California Leaf-nosed Bat - Illustration by George Maleski
California Leaf-nosed Bat
Macrotus californicus


The California leaf-nosed bat is a brown bat with a wingspan of 13.5 inches. The ears are 1.0 to 1.5 inches long and are joined together near the base. The bat has a short tail which extends about 0.5 inches. This species has an erect, lanceolate nose-leaf.

Habitat: The California leaf-nosed bat is known from caves, mines, and rock shelters, mostly in Sonoran desert scrub. Roost sites are usually located near foraging areas.

Range: This species ranges from southern California, southern Nevada, across the southwestern half of Arizona and southward to the southern tip of Baja California, northern Sinaloa, and southwestern Chihuahua, Mexico. In Arizona, the California leaf-nosed bat occurs in Sonoran desert scrub from south of the Mogollon Plateau.

Diet: The California leaf-nosed bat feeds on large flying insects, including grasshoppers, moths, and flying beetles. The bat can catch prey in flight, or may glean forage from vegetation and on the ground. The bat seizes its prey from above, transporting it to a night roost to feed.

Reproduction: Male bats establish courtship areas called leks in mines or caves. Females enter the lek and select a male. Fertilization takes place in fall, though embryological development is delayed through the winter until March when development continues normally. Females congregate in maternity roosts and give birth during May and June. Females nurse their young for one month, at which point the young can fly and forage for themselves.

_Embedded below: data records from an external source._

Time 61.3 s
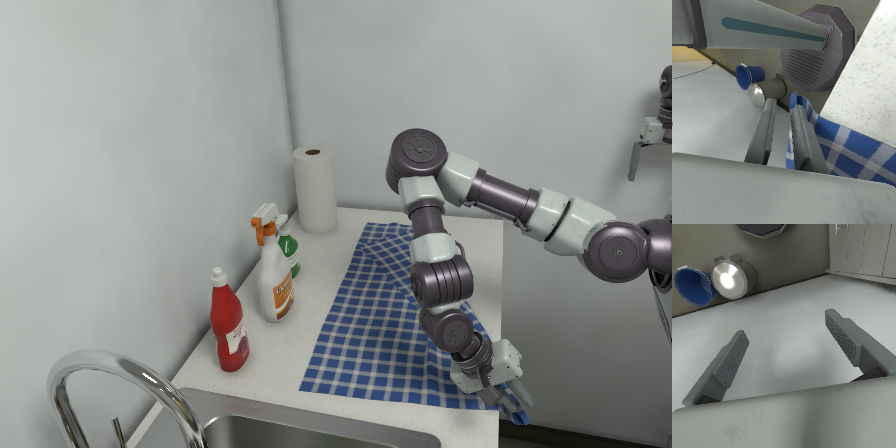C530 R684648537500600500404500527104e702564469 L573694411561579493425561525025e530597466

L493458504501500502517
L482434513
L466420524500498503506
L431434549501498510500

Status: The California leaf-nosed bat is Federal Species of Concern, an Arizona Game and Fish Department Wildlife of Special Concern, Forest Service Sensitive, and is ranked by the Western Bat Working Group (WBWG) as red/high. The red/high designation is given to species that are imperiled or are at high risk of imperilment. The WBWG recommends these species be given the highest priority for funding, planning, and conservation actions.

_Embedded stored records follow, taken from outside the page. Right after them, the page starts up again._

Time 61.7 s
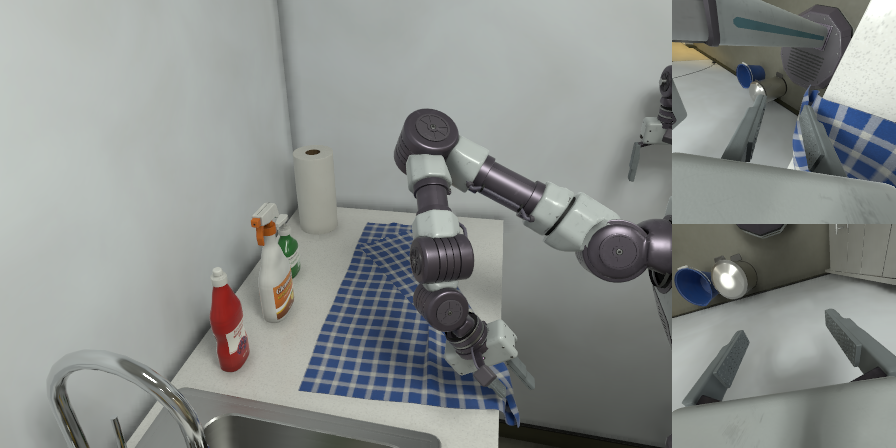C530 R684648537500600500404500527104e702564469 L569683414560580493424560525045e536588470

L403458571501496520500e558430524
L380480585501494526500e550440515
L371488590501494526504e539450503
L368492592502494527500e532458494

The California Leaf-nosed Bat in Pima County: This species has been known to occur in the Coronado National Forest, Organ Pipe National Monument, Cabeza Prieta National Wildlife Refuge, Tucson Mountain Park, and Colossal Cave Mountain Park. All roosts are considered significant, and all roosts should be protected. The most important threat potentially affecting this species is human disturbance to roosts.



1. Recon. 2001. Draft Priority Vulnerable Species. Analysis and Review of Species Proposed for Coverage by the Multiple-Species Conservation Plan. Pima County Administrator's Office.